Business news with Adam Shaw.

How many people currently in prisons are former members of the armed forces? Efforts to find out are being hampered by data protection rules, which prevent the MoD and the Department of Justice sharing some information. Correspondent Angus Crawford reports on one man's journey from army to prison and then back into civilian life.

India has launched its first unmanned probe bound for the moon. One of the instruments on board was built and designed by British scientists and is designed to tell us more about what the moon is made of. Barry Kellett, the project's scientist at the Rutherford Appleton Laboratory in Oxfordshire, says this is the first time the European and Indian space agencies have collaborated on a project.

Sports news with Garry Richardson.

The Governor of the Bank of England Mervyn King says the UK is likely to slip into recession in 2009. Business correspondent Nils Blythe and Martin Wolf, of the Financial Times, discuss how Mr King's attempt to make banking boring does not seem to be working.

Today's papers

The decline in public conveniences should be reversed, a parliamentary committee says. The Local Government Select Committee wants to impose a duty on councils to provide accessible and clean public toilets. Local government correspondent John Andrew reports on how easy it is to spend a penny.

Thought for the day with Oliver McTernan, director of the NGO Forward Thinking.

Since abortion was made legal over 40 years ago, the legislation has been changed only once. The new Human Fertilisation and Embryology Bill was devised to bring this legislation up to date, but now amendments to abortion law that were due to be discussed are unlikely to be heard. Baroness Deech, former chairwoman of the Human Fertilisation and Embryology Authority and Ann Furedi, of the British Pregnancy Advisory Service, discuss whether this means the amendments will be left out of the legislation.

The Bank of England governor and an influential think tank have predicted that the UK economy is likely to sink into recession in 2009. Lord Desai, a Labour peer and economics professor at the London School of Economics, and Sushil Wadhwani, formerly of the Monetary Policy Committee of the Bank of England, discuss how long it will take the market to revive.

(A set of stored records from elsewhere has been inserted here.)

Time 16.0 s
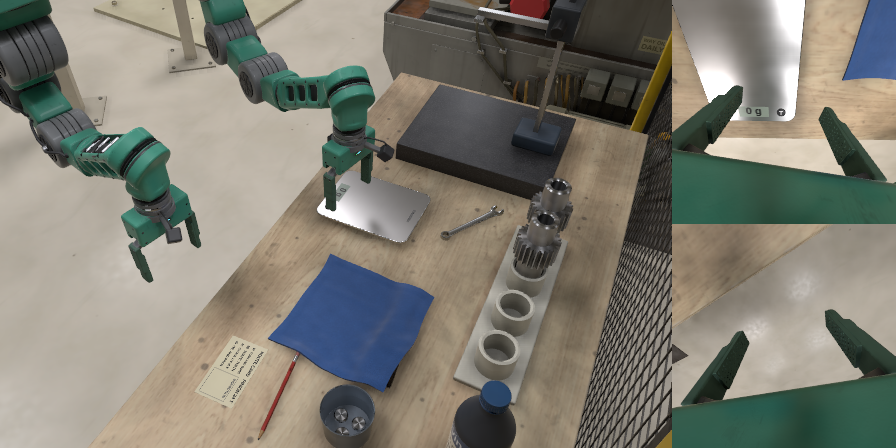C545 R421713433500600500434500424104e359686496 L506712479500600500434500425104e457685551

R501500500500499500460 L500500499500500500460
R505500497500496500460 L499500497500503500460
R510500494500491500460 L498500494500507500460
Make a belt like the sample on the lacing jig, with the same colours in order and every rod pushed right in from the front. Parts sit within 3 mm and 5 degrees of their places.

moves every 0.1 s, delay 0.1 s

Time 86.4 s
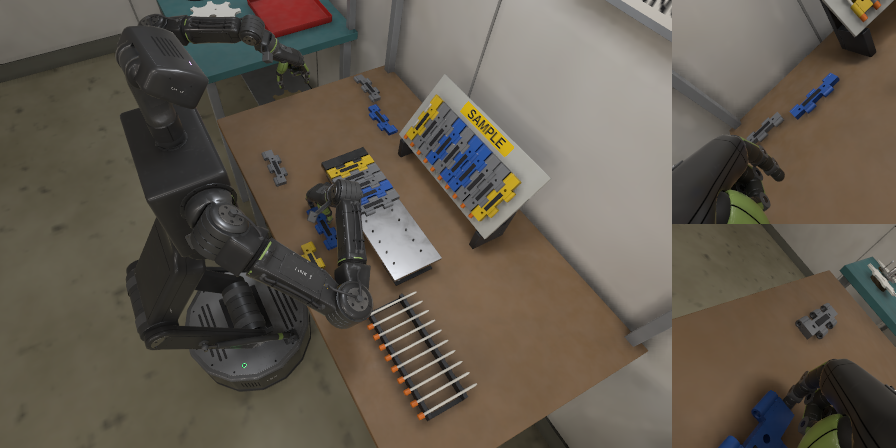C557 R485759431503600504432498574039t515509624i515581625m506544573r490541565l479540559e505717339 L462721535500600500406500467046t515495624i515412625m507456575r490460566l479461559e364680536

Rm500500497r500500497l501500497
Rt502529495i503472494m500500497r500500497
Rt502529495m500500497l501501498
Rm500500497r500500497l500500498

The Shadow Chancellor George Osborne, has rejected a new statement from the man who has accused him of soliciting a donation from a Russian billionaire. Political editor Nick Robinson reports on what sort of questions Mr Osborne still has to face.

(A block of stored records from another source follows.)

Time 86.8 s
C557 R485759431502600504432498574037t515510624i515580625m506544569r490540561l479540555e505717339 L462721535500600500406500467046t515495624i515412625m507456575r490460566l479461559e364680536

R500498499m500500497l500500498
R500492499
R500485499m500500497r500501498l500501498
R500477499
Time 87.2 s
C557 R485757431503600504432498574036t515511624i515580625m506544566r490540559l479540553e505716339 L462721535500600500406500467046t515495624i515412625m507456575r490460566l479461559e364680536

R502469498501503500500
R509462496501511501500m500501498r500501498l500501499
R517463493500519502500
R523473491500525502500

Should artists elect their own parliament? The Arts Council for England has been accused of making some bad funding decisions over the past two years, in a motion to be debated at the Young Vic Theatre in London. Associate Director of the National Theatre Tom Morris, who supports the motion, and playwright and satirist Alistair Beaton, who is against the motion, discuss how the Arts Council needs to improve.

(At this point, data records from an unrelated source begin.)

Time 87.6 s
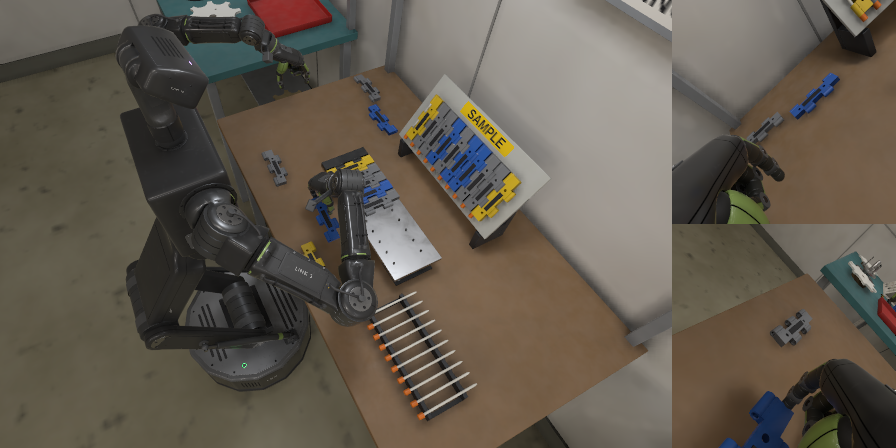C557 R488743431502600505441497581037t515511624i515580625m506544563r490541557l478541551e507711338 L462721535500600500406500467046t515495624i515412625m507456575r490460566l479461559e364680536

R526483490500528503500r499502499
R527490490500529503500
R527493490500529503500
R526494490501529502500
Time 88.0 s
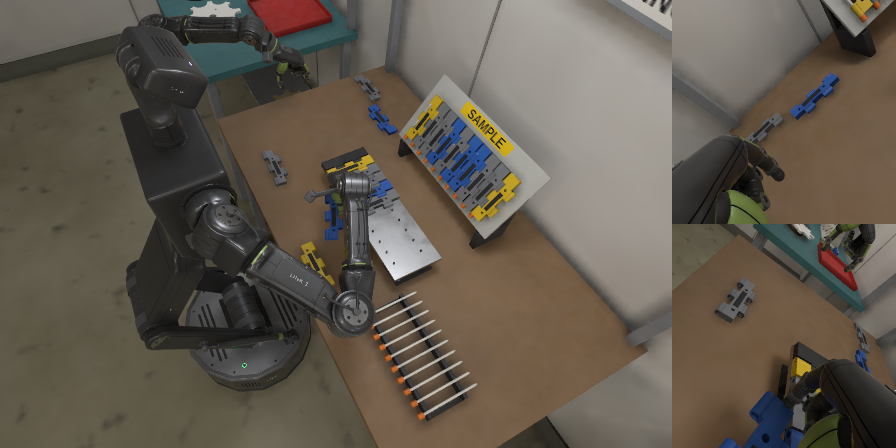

Sports news with Garry Richardson.

Parliament will discuss why the number of men in prison that have served in the armed forces cannot be revealed. Plaid Cymru MP Elfyn Llwyd, who will raise the issue in the Commons, and Professor Simon Wessely, of the King's Centre for Military Health Research, discuss current data protection laws.

Business news with Adam Shaw.

The nation's most important economic asset is its brain power, the government's science think tank Foresight says. Professor John Beddington, the government's chief scientific adviser, says the government should adopt policies that enhance "mental capital and wellbeing".

It is four months since the the two largest political parties in Northern Ireland, Sinn Fein and the Democratic Unionists, have met. The row has placed a question mark against the future of devolution. Ireland correspondent Mark Simpson reports.

India is the latest Asian country to join the space race by launching an unmanned rocket to the moon. It joins China and Japan with their space programs. Bill Emmett, former editor of the Economist, discusses how these three countries will shape the next decade.

What is the correct etiquette at a private party on a yacht? Socialite Carole Stone and author Charles Mosley, discuss whether George Osborne and Peter Mandelson were right in their actions and if what happens behind closed doors should stay there.